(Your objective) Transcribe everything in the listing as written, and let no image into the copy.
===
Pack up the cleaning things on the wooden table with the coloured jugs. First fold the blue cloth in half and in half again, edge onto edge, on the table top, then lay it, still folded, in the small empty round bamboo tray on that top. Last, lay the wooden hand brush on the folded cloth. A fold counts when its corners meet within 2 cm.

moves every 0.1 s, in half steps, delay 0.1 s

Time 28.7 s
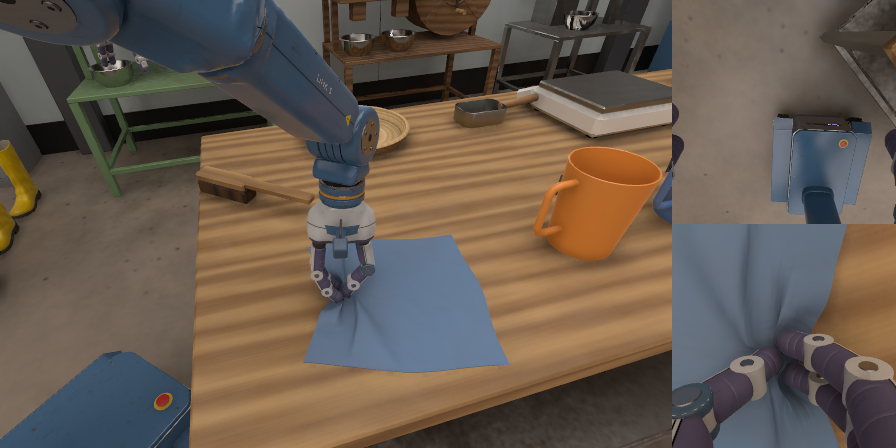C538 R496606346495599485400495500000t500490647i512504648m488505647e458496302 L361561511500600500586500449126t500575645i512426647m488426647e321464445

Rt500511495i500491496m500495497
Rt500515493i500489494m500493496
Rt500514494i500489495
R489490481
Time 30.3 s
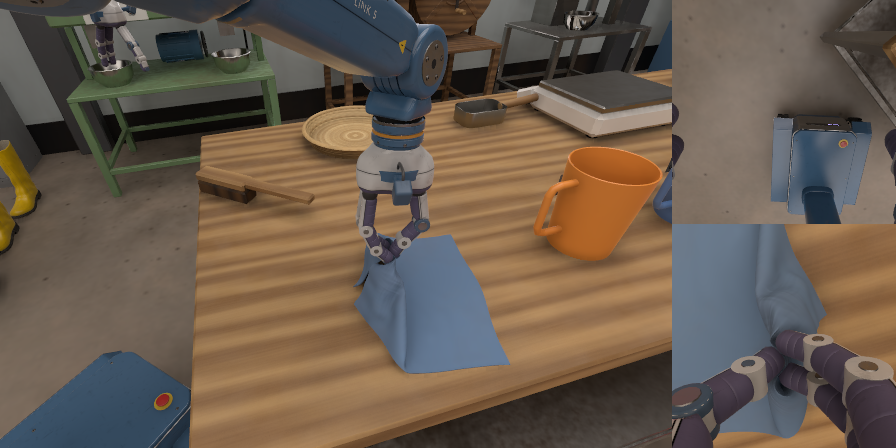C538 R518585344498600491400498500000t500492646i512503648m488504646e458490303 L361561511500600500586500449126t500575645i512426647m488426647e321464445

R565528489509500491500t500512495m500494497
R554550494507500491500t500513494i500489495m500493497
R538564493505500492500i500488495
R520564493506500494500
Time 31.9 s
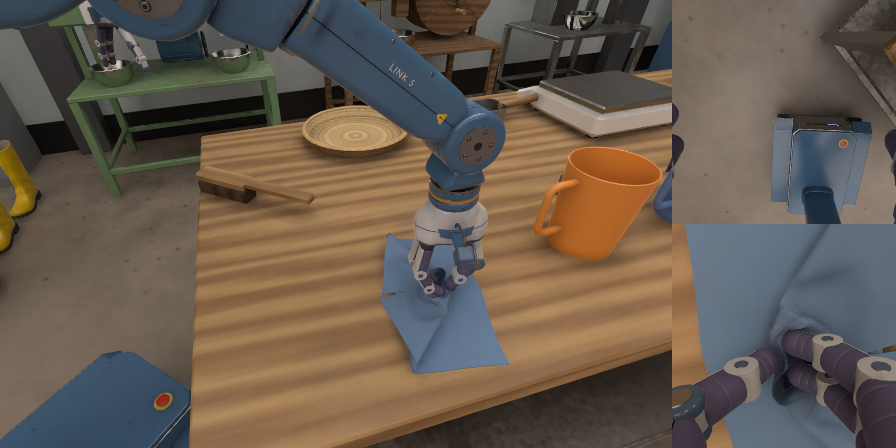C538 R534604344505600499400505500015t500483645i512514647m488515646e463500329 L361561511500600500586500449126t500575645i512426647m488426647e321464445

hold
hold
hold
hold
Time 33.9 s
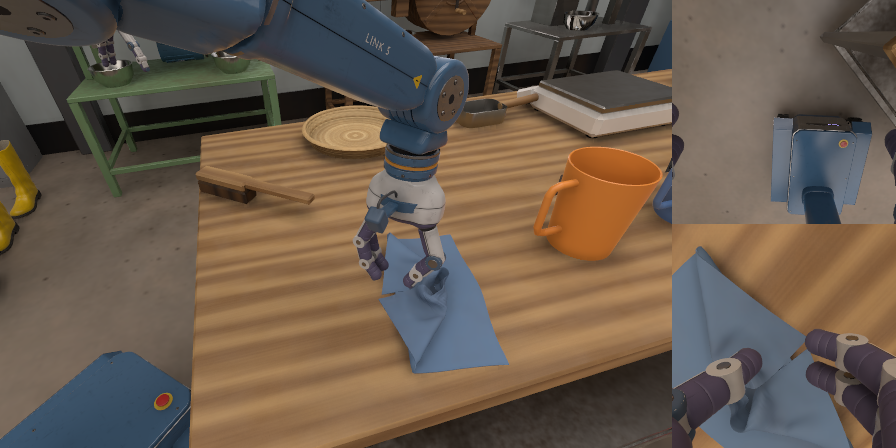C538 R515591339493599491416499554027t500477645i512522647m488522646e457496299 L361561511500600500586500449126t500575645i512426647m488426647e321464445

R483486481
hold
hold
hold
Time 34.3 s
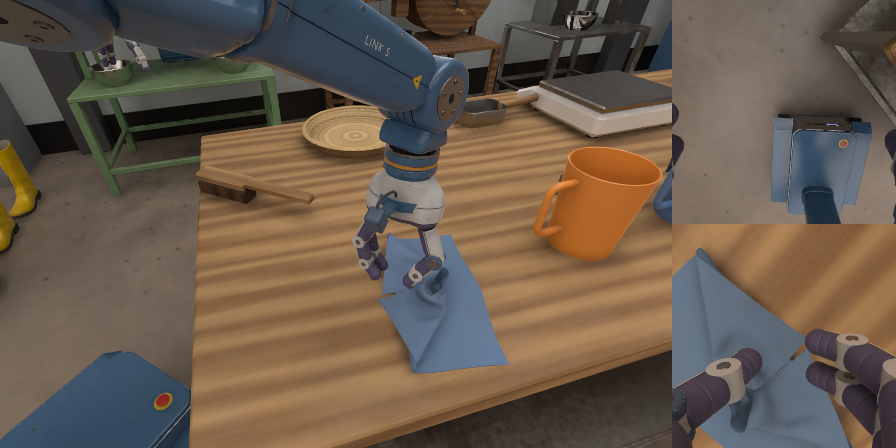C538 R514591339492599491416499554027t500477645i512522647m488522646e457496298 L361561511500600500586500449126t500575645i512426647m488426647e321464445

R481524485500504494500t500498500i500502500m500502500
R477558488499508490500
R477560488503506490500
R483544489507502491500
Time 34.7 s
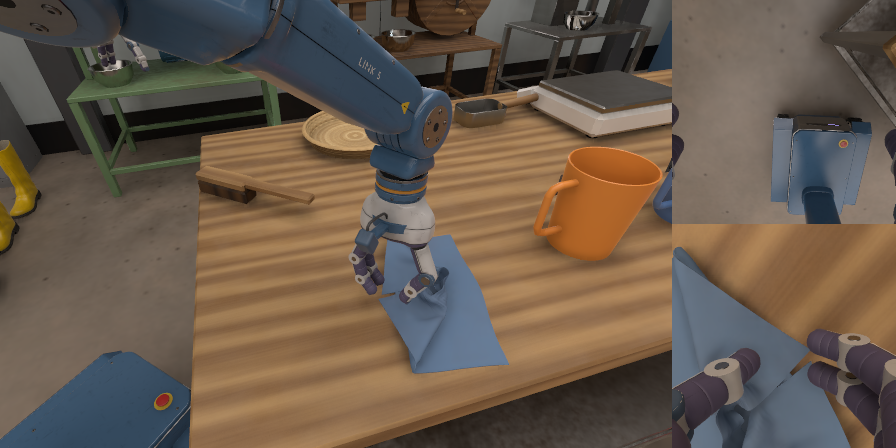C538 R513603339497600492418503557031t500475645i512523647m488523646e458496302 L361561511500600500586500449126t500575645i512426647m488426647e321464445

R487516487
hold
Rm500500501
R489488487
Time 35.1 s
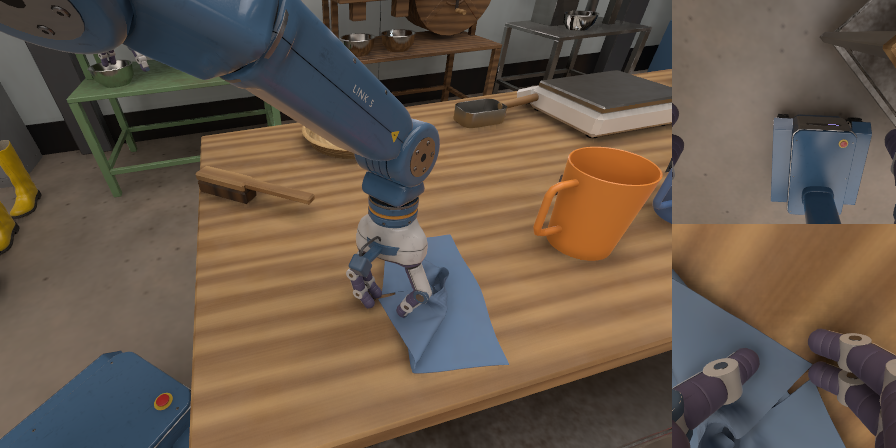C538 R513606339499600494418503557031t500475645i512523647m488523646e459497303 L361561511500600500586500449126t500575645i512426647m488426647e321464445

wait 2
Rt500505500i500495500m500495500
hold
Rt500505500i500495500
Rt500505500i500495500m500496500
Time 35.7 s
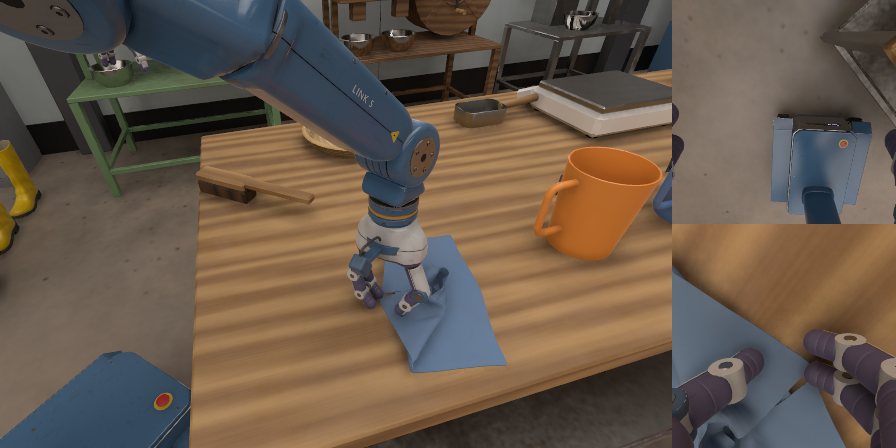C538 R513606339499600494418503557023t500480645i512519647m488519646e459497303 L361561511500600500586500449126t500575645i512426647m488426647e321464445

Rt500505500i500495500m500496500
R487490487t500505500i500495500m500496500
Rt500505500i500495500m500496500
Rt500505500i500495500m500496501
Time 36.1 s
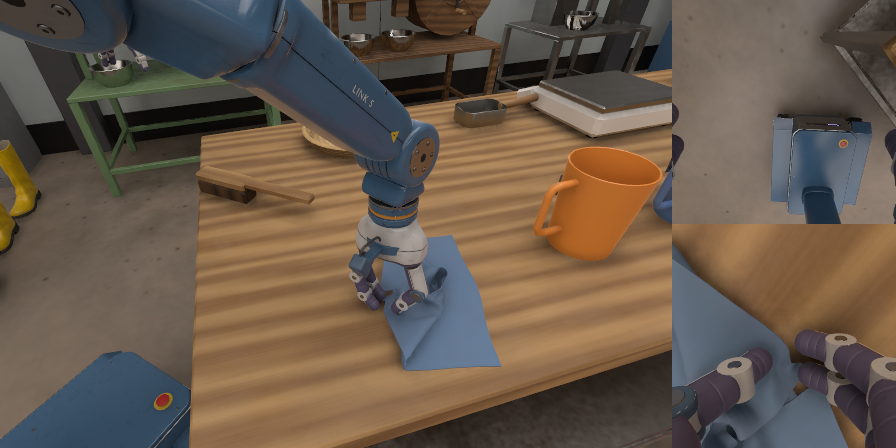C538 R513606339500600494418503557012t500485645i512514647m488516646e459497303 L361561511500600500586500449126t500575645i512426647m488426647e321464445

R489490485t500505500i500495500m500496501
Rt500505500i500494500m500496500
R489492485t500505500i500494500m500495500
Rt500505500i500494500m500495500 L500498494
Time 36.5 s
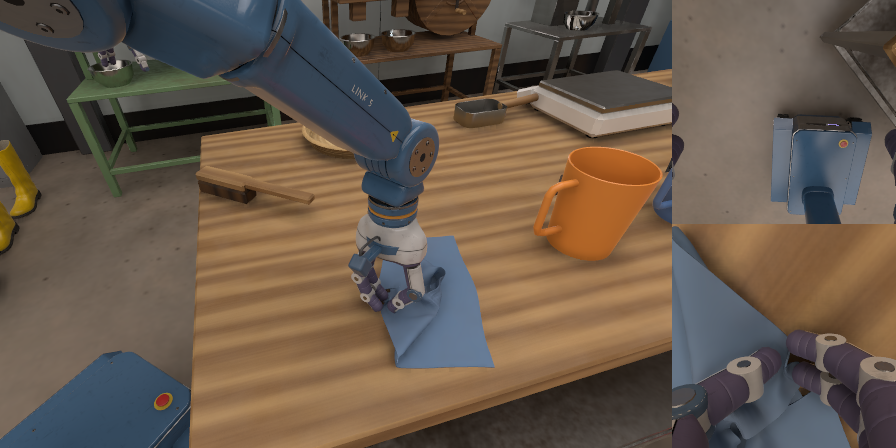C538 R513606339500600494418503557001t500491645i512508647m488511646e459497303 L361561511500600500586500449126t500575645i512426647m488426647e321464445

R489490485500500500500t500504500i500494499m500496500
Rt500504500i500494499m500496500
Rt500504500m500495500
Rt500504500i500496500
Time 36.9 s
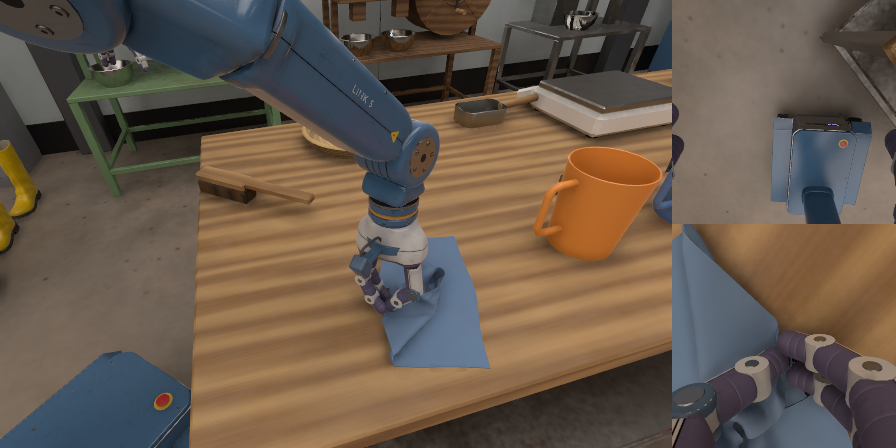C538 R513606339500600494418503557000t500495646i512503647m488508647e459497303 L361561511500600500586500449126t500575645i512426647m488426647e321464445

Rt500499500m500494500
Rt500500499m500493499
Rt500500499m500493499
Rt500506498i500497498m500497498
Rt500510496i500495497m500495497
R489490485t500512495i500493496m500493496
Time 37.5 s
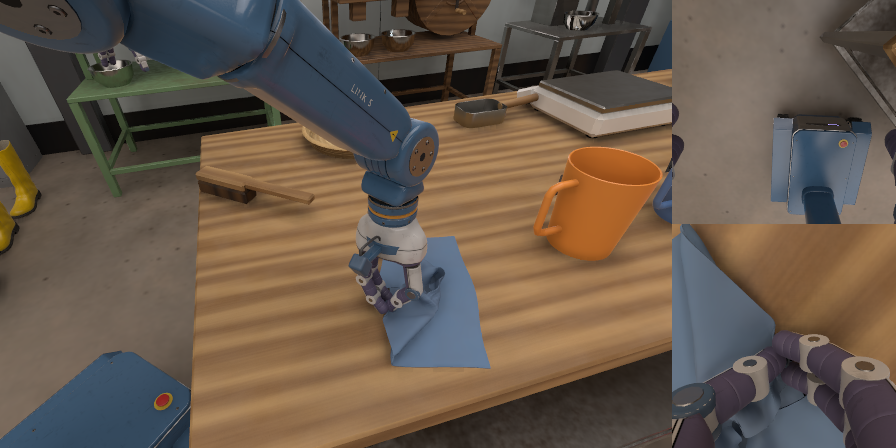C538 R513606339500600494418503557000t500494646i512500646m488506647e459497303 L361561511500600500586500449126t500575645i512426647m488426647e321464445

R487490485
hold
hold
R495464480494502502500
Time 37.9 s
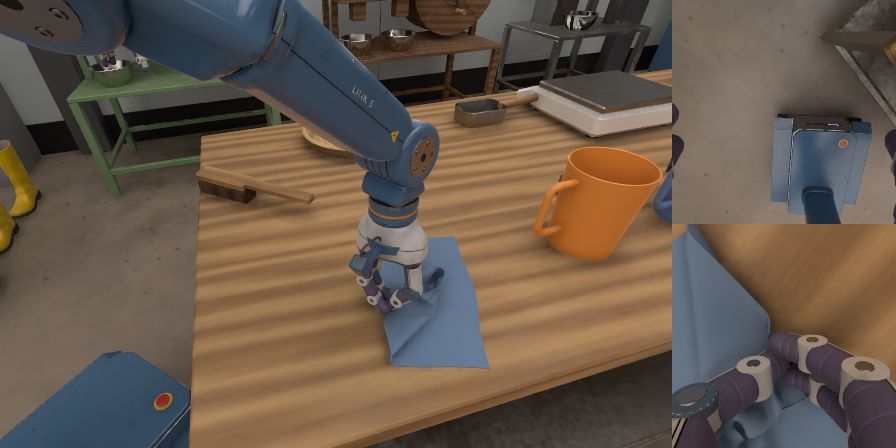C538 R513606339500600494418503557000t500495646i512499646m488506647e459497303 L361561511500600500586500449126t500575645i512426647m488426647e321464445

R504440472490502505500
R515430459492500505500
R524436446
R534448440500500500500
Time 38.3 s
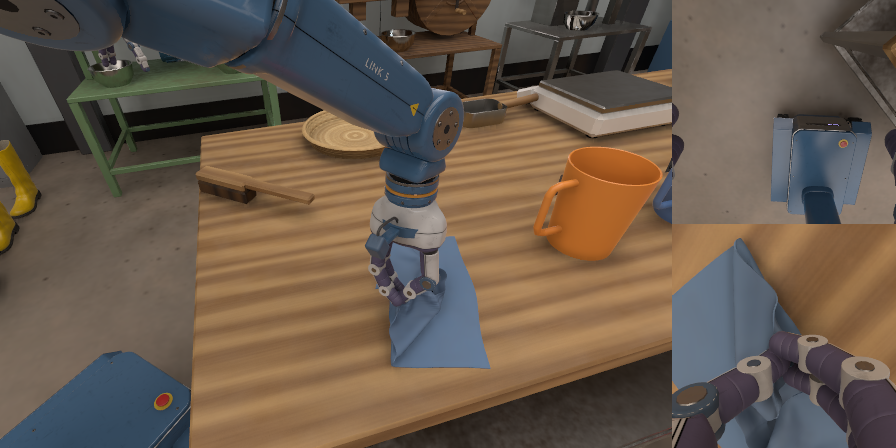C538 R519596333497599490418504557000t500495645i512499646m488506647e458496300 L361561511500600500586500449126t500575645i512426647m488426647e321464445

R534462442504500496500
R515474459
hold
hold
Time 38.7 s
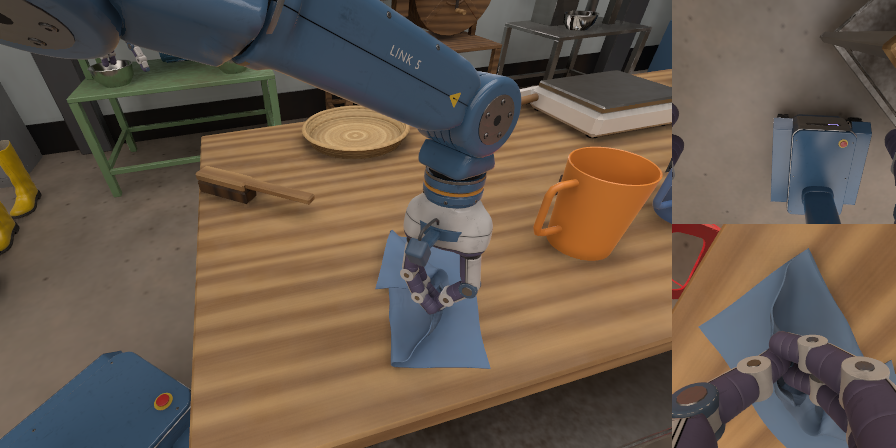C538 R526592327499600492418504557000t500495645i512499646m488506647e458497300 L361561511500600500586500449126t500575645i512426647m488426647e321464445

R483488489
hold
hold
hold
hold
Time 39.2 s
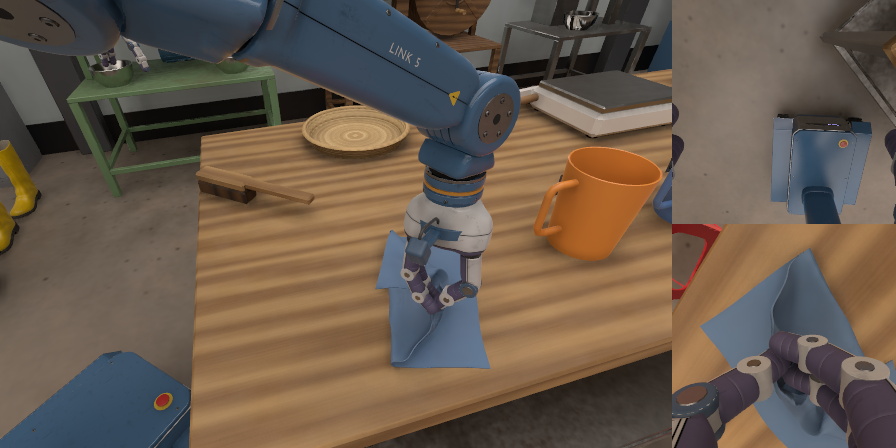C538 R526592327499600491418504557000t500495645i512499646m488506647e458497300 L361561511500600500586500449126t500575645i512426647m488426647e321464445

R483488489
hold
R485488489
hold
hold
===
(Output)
Pack up the cleaning things on the wooden table with the coloured jugs. First fold the blue cloth in half and in half again, edge onto edge, on the table top, then lay it, still folded, in the small empty round bamboo tray on that top. Last, lay the wooden hand brush on the folded cloth. A fold counts when its corners meet within 2 cm.

moves every 0.1 s, in half steps, delay 0.1 s

Time 28.7 s
C538 R496606346495599485400495500000t500490647i512504648m488505647e458496302 L361561511500600500586500449126t500575645i512426647m488426647e321464445

Rt500511495i500491496m500495497
Rt500515493i500489494m500493496
Rt500514494i500489495
R489490481
Time 30.3 s
C538 R518585344498600491400498500000t500492646i512503648m488504646e458490303 L361561511500600500586500449126t500575645i512426647m488426647e321464445

R565528489509500491500t500512495m500494497
R554550494507500491500t500513494i500489495m500493497
R538564493505500492500i500488495
R520564493506500494500
Time 31.9 s
C538 R534604344505600499400505500015t500483645i512514647m488515646e463500329 L361561511500600500586500449126t500575645i512426647m488426647e321464445

hold
hold
hold
hold
Time 33.9 s
C538 R515591339493599491416499554027t500477645i512522647m488522646e457496299 L361561511500600500586500449126t500575645i512426647m488426647e321464445

R483486481
hold
hold
hold
Time 34.3 s
C538 R514591339492599491416499554027t500477645i512522647m488522646e457496298 L361561511500600500586500449126t500575645i512426647m488426647e321464445

R481524485500504494500t500498500i500502500m500502500
R477558488499508490500
R477560488503506490500
R483544489507502491500
Time 34.7 s
C538 R513603339497600492418503557031t500475645i512523647m488523646e458496302 L361561511500600500586500449126t500575645i512426647m488426647e321464445

R487516487
hold
Rm500500501
R489488487
Time 35.1 s
C538 R513606339499600494418503557031t500475645i512523647m488523646e459497303 L361561511500600500586500449126t500575645i512426647m488426647e321464445

wait 2
Rt500505500i500495500m500495500
hold
Rt500505500i500495500
Rt500505500i500495500m500496500
Time 35.7 s
C538 R513606339499600494418503557023t500480645i512519647m488519646e459497303 L361561511500600500586500449126t500575645i512426647m488426647e321464445

Rt500505500i500495500m500496500
R487490487t500505500i500495500m500496500
Rt500505500i500495500m500496500
Rt500505500i500495500m500496501
Time 36.1 s
C538 R513606339500600494418503557012t500485645i512514647m488516646e459497303 L361561511500600500586500449126t500575645i512426647m488426647e321464445

R489490485t500505500i500495500m500496501
Rt500505500i500494500m500496500
R489492485t500505500i500494500m500495500
Rt500505500i500494500m500495500 L500498494
Time 36.5 s
C538 R513606339500600494418503557001t500491645i512508647m488511646e459497303 L361561511500600500586500449126t500575645i512426647m488426647e321464445

R489490485500500500500t500504500i500494499m500496500
Rt500504500i500494499m500496500
Rt500504500m500495500
Rt500504500i500496500
Time 36.9 s
C538 R513606339500600494418503557000t500495646i512503647m488508647e459497303 L361561511500600500586500449126t500575645i512426647m488426647e321464445

Rt500499500m500494500
Rt500500499m500493499
Rt500500499m500493499
Rt500506498i500497498m500497498
Rt500510496i500495497m500495497
R489490485t500512495i500493496m500493496
Time 37.5 s
C538 R513606339500600494418503557000t500494646i512500646m488506647e459497303 L361561511500600500586500449126t500575645i512426647m488426647e321464445

R487490485
hold
hold
R495464480494502502500
Time 37.9 s
C538 R513606339500600494418503557000t500495646i512499646m488506647e459497303 L361561511500600500586500449126t500575645i512426647m488426647e321464445

R504440472490502505500
R515430459492500505500
R524436446
R534448440500500500500
Time 38.3 s
C538 R519596333497599490418504557000t500495645i512499646m488506647e458496300 L361561511500600500586500449126t500575645i512426647m488426647e321464445

R534462442504500496500
R515474459
hold
hold
Time 38.7 s
C538 R526592327499600492418504557000t500495645i512499646m488506647e458497300 L361561511500600500586500449126t500575645i512426647m488426647e321464445

R483488489
hold
hold
hold
hold
Time 39.2 s
C538 R526592327499600491418504557000t500495645i512499646m488506647e458497300 L361561511500600500586500449126t500575645i512426647m488426647e321464445

R483488489
hold
R485488489
hold
hold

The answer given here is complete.